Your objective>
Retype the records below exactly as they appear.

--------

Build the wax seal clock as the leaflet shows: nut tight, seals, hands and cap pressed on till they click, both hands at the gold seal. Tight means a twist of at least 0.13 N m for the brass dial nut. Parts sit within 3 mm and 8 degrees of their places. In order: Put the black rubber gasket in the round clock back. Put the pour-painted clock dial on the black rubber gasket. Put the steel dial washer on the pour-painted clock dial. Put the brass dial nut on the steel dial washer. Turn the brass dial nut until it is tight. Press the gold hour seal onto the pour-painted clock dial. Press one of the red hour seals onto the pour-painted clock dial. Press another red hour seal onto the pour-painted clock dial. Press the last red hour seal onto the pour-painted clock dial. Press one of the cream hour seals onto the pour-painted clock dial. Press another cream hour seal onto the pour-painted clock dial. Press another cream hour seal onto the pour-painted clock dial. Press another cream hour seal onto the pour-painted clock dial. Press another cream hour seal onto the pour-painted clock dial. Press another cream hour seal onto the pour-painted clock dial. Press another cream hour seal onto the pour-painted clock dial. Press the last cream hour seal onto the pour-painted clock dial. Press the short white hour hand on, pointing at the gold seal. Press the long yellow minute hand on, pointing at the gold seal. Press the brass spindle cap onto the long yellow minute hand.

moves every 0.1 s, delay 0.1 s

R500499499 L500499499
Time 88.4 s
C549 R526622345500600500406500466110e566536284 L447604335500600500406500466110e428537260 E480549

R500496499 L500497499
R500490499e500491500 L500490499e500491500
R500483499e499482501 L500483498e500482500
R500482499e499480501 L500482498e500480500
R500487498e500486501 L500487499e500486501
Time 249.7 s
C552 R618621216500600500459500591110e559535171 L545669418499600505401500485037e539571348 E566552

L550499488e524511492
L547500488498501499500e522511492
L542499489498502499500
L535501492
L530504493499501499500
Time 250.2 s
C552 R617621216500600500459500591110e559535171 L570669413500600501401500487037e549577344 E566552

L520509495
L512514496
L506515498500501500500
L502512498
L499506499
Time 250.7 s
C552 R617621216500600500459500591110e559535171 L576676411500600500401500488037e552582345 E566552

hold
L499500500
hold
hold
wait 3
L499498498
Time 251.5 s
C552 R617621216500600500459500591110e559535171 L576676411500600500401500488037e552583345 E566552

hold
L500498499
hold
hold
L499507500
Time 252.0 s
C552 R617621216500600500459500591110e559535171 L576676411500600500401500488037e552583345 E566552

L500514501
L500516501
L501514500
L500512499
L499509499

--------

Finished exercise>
Build the wax seal clock as the leaflet shows: nut tight, seals, hands and cap pressed on till they click, both hands at the gold seal. Tight means a twist of at least 0.13 N m for the brass dial nut. Parts sit within 3 mm and 8 degrees of their places. In order: Put the black rubber gasket in the round clock back. Put the pour-painted clock dial on the black rubber gasket. Put the steel dial washer on the pour-painted clock dial. Put the brass dial nut on the steel dial washer. Turn the brass dial nut until it is tight. Press the gold hour seal onto the pour-painted clock dial. Press one of the red hour seals onto the pour-painted clock dial. Press another red hour seal onto the pour-painted clock dial. Press the last red hour seal onto the pour-painted clock dial. Press one of the cream hour seals onto the pour-painted clock dial. Press another cream hour seal onto the pour-painted clock dial. Press another cream hour seal onto the pour-painted clock dial. Press another cream hour seal onto the pour-painted clock dial. Press another cream hour seal onto the pour-painted clock dial. Press another cream hour seal onto the pour-painted clock dial. Press another cream hour seal onto the pour-painted clock dial. Press the last cream hour seal onto the pour-painted clock dial. Press the short white hour hand on, pointing at the gold seal. Press the long yellow minute hand on, pointing at the gold seal. Press the brass spindle cap onto the long yellow minute hand.

moves every 0.1 s, delay 0.1 s

R500499499 L500499499
Time 88.4 s
C549 R526622345500600500406500466110e566536284 L447604335500600500406500466110e428537260 E480549

R500496499 L500497499
R500490499e500491500 L500490499e500491500
R500483499e499482501 L500483498e500482500
R500482499e499480501 L500482498e500480500
R500487498e500486501 L500487499e500486501
Time 249.7 s
C552 R618621216500600500459500591110e559535171 L545669418499600505401500485037e539571348 E566552

L550499488e524511492
L547500488498501499500e522511492
L542499489498502499500
L535501492
L530504493499501499500
Time 250.2 s
C552 R617621216500600500459500591110e559535171 L570669413500600501401500487037e549577344 E566552

L520509495
L512514496
L506515498500501500500
L502512498
L499506499
Time 250.7 s
C552 R617621216500600500459500591110e559535171 L576676411500600500401500488037e552582345 E566552

hold
L499500500
hold
hold
wait 3
L499498498
Time 251.5 s
C552 R617621216500600500459500591110e559535171 L576676411500600500401500488037e552583345 E566552

hold
L500498499
hold
hold
L499507500
Time 252.0 s
C552 R617621216500600500459500591110e559535171 L576676411500600500401500488037e552583345 E566552

L500514501
L500516501
L501514500
L500512499
L499509499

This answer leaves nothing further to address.